Consumer-facing companies brace for a long recovery
Consumer-facing companies have been among the hardest hit — as mandated stay-at-home orders combined with economic uncertainty have brought consumer spending to a halt for all but essential products and services. In fact, more (50%) consumer markets (CM) CFOs listed a decrease in consumer confidence leading to reduced spending as a top-three concern versus 39% in all sectors. CM CFOs report a higher level of concern than other industries, with 83% citing "significant impact and is causing us great concern," versus 74% overall. They also anticipate it taking longer to get back to “business as usual” when COVID-19 ends, with 33% saying they expect it will take 6 months or more, compared to 18% across all sectors.
As a result, CM CFOs say they are far more likely to consider deferring or canceling planned investments (85%) compared to 67% across all sectors. They are also more likely to take advantage of government programs such as the CARES Act (63%) versus 49% across all sectors. Almost all of them — 97% — say they are planning on or considering tax deferral options, compared to 81% across all sectors. They’re also more likely (24%) to seek economic relief from government programs at the state and local level than others (14% overall).
CM CFOs expect to encounter a variety of workforce challenges over the coming month, including insufficient staffing in subsectors that provide essential goods and services (37% versus 19% across all sectors). At the same time, they are planning to furlough or layoff other workers due to lack of demand in certain subsectors, such as retail, travel, transportation and hospitality: 57% anticipate furloughs, versus 41% across all sectors. And 30% anticipate layoffs, in line with the 26% for all companies.

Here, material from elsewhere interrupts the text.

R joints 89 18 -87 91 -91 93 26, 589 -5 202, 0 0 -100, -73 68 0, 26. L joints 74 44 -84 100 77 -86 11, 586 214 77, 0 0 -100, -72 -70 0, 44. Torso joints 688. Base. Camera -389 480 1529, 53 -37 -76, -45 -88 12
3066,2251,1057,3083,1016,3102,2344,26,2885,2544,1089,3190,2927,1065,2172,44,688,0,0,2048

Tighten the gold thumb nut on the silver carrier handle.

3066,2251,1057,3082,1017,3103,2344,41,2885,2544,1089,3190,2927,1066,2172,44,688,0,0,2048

US industrial products (IP) companies are struggling on several fronts, including reduced demand, supply chain bottlenecks, production slowdowns (or even shutdowns), and workforce payroll and safety issues. The immediate consequences appear grim, with 81% of sector CFOs expecting decreases in revenue and/or profits. Meanwhile, IP companies are aggressively trying to preserve cash liquidity, with 87% taking cost-containment measures and 67% canceling or deferring investments.

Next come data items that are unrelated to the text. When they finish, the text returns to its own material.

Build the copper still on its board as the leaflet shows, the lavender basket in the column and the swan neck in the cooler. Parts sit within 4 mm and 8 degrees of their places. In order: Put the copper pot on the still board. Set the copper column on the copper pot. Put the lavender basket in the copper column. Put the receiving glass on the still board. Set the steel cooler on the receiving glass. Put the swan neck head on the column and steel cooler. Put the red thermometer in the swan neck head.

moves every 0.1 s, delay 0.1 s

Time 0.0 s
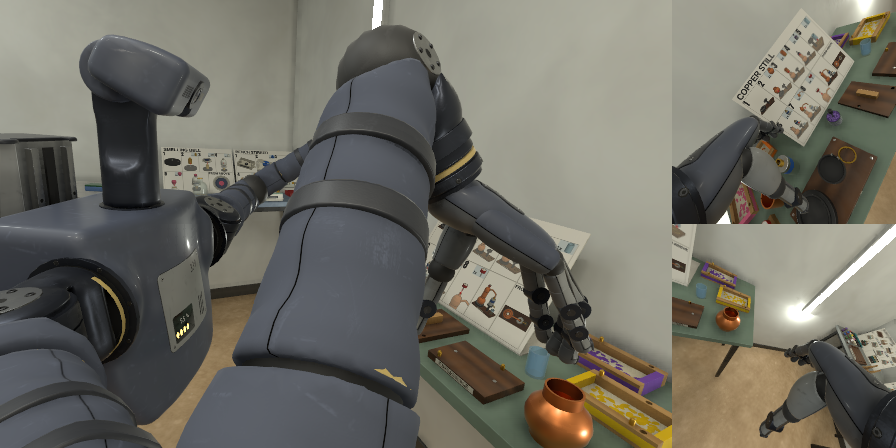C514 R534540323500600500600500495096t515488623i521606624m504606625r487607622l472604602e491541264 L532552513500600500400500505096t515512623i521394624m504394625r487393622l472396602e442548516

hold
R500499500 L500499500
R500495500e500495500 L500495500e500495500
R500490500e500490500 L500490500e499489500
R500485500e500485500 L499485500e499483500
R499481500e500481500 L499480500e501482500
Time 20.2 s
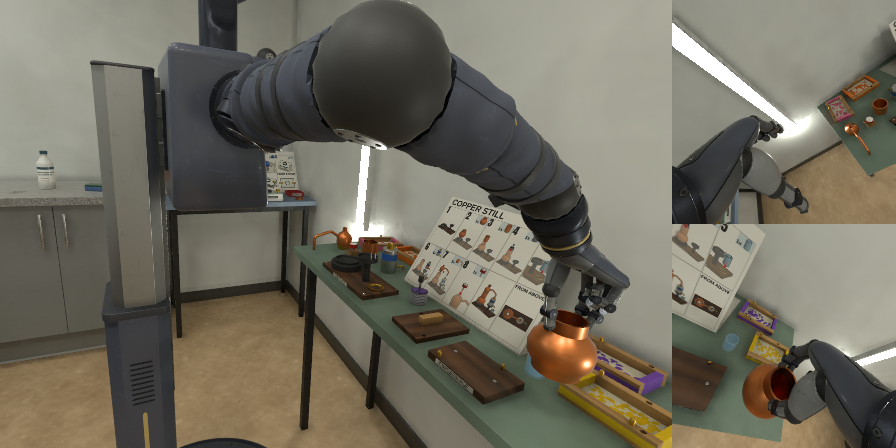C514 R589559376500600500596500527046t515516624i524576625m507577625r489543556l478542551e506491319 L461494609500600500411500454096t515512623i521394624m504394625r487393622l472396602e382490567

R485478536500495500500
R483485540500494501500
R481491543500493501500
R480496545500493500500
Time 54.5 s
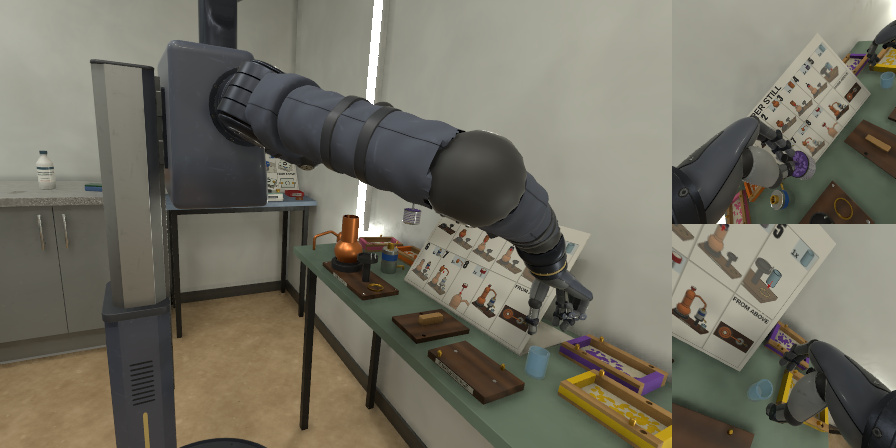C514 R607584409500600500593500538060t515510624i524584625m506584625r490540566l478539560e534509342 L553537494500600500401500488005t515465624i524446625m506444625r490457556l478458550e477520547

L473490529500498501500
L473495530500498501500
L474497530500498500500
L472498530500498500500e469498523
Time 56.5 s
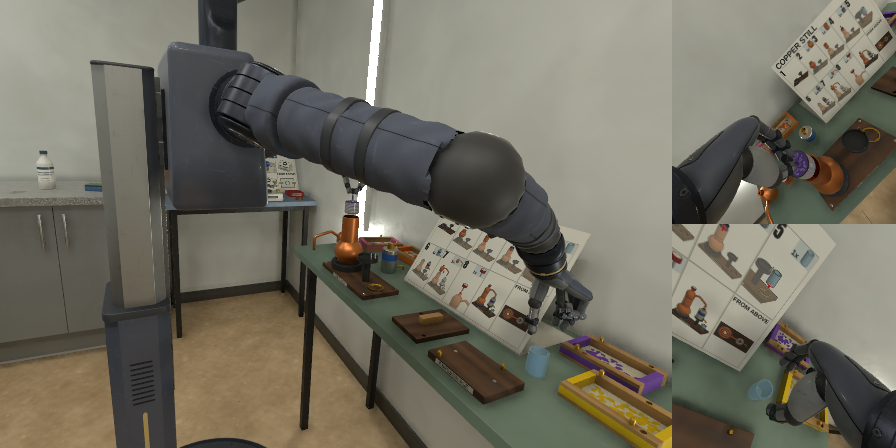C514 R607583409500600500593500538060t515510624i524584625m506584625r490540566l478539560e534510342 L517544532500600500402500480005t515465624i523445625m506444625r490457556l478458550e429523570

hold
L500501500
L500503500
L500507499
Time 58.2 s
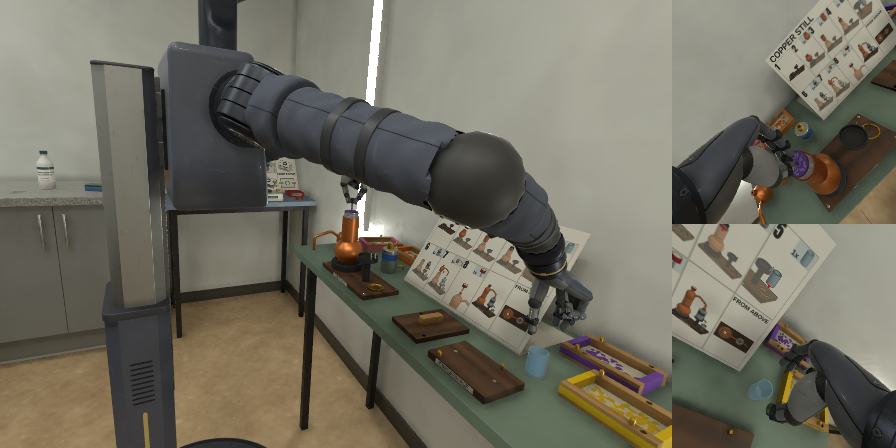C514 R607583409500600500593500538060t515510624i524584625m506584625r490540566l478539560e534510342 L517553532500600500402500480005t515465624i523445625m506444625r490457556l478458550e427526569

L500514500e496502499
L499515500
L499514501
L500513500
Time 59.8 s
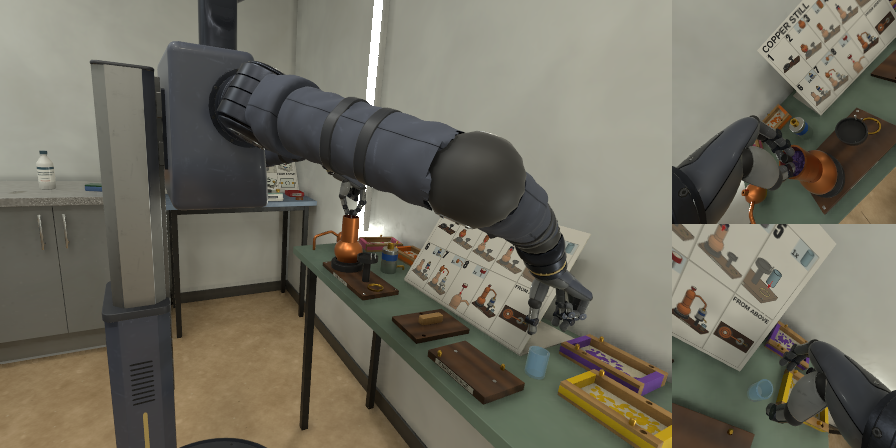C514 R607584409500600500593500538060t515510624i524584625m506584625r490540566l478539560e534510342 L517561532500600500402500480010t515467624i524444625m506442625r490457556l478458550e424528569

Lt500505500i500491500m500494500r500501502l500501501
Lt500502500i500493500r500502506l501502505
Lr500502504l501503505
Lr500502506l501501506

The pervasive cost-cutting is not leaving workers unscathed. In the next month, 59% of IP CFOs expect temporary furloughs (versus 41% across all sectors), and 36% expect layoffs (versus 26% for all sectors). When asked how long it would take for their businesses to return to business as usual if COVID-19 were to end today, 41% of IP execs predict it will take from three to 12 months.

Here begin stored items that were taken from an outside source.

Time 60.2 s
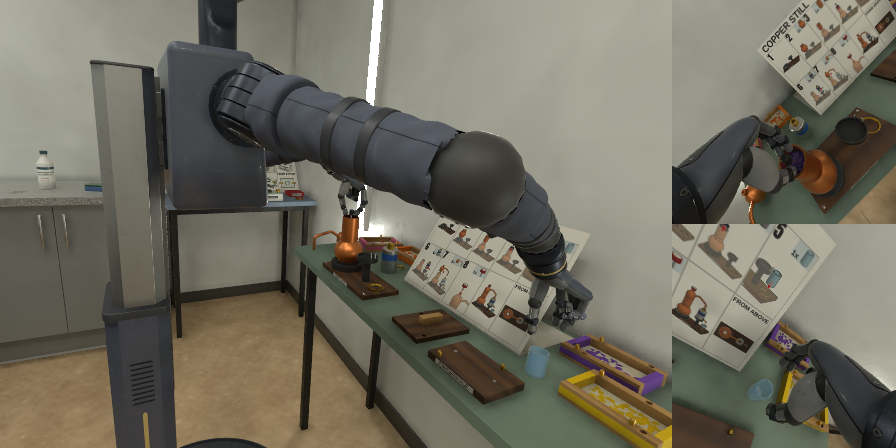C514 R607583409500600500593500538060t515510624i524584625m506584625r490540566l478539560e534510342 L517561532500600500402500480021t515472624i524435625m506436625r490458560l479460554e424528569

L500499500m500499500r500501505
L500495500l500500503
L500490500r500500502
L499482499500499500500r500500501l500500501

Financial services braces for lower revenues, but keeps focus on investment
COVID-19’s economic effects, including low interest rates and strained financial markets, are starting to hit the bottom line of many financial institutions. Almost all (92%) of the FS CFOs surveyed now expect their revenues and/or profits to decline this year; higher than results across all industries (81%). But the FS industry seems to have an eye on the future: Only 55% are considering deferring or canceling planned investments as a result of this crisis, compared to 67% of all sectors.
Technology, media and telecommunications (TMT) companies are powering the shelter-in-place economy, as consumers seek information, entertainment and solace online, often while working or studying remotely. Regardless, TMT CFOs are exercising caution. They are more likely to be considering implementing cost-containment measures (93%) compared to 82% across all sectors.
TMT companies also intend to cut spending where the impact will matter less in the short term. R&D has always been front and center for TMT companies, as have worker protections. Of those that said they're considering deferring or canceling planned investments, more (36%) of TMT CFOs said they're considering deferring or canceling R&D than those in all sectors (27%). Their flexible, resilient business models are designed to pivot back when it's time to boost investment again.